En 2023, j’ai démissionné de mon poste d’océanographe à la faculté d’océanographie de l’Université du Rhode Island. J’ai pris cette décision lorsque j’ai réalisé que la recherche académique non seulement n’était pas efficace pour traiter du changement climatique, mais pire encore, qu’elle pouvait en retarder les efforts.
L’océanographie avait de nombreux points d’attraction. Nous passions des semaines en mer, à bord de navires de recherche impressionnants, utilisant des technologies avancées et des robots pour explorer les parties les plus reculées du globe. Tout ce travail avait pour but d’apporter une contribution significative à la science océanographique, qui est intrinsèquement liée à notre compréhension du climat. En effet, l’importance des océans ne doit pas être sous-estimée : ils produisent une grande partie de l’oxygène que nous respirons, absorbent la plupart du dioxyde de carbone dans l’atmosphère et jouent un rôle crucial dans la distribution de la chaleur autour de la planète. En bref, ce sont nos océans qui déterminent en grande partie le climat terrestre.

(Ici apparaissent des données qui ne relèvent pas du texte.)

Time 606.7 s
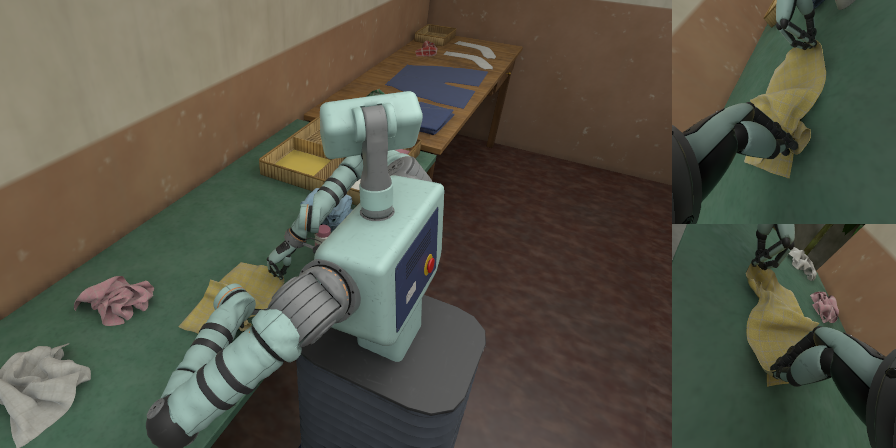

Semblable à la majorité de mes confrères océanographes, j’étais désireuse d’enseigner, motivée par l’envie d’aider à atténuer la crise climatique. Toutefois, même les chercheurs avec les intentions les plus louables se trouvent souvent contraints par la pression croissante au sein de leurs institutions d’obtenir des financements privés. Ce tiraillement entre l’ambition de faire face à l’échauffement climatique et la nécessité d’amasser des fonds pour financer une recherche a conduit les chercheurs à privilégier la science du changement climatique au détriment de la recherche de solutions.
Le « solutionnisme technologique » signifie qu’il est nécessaire d’obtenir des fonds en proposant des idées intéressantes aux financeurs, qu’ils soient publics, privés ou philanthropiques. Il faut que ces idées soient présentées d’une manière qui les rende attrayantes pour la société, et pour cela, intégrer la science dans le débat sur le changement climatique est souvent la meilleure manière d’y parvenir.
Cependant, des problèmes surgissent rapidement. Premièrement, le progrès de la recherche universitaire est entravé par sa dépendance à l’égard des financements publics. Ces derniers sont souvent sous le contrôle d’agences gouvernementales, parfois peuplées de climatosceptiques. Deuxièmement, des projets attractifs, technologiquement avancés et qui proposent des solutions immédiates sont souvent privilégiés au détriment de ceux qui ont des impacts locaux ou qui nécessitent une vision à long terme.
On a utilisé le terme « technosolutionnisme » pour qualifier cette sorte de recherche, qui mise sur des innovations futures susceptibles de diminuer les émissions, plutôt qu’en s’attaquant à l’urgence climatique. Le technosolutionnisme est souvent favorisé par les start-ups et les investisseurs de capital risque. Ce courant risqué reconnaît bien le réchauffement climatique, mais retarde les décisions et en conséquence, entrave les actions en faveur du climat.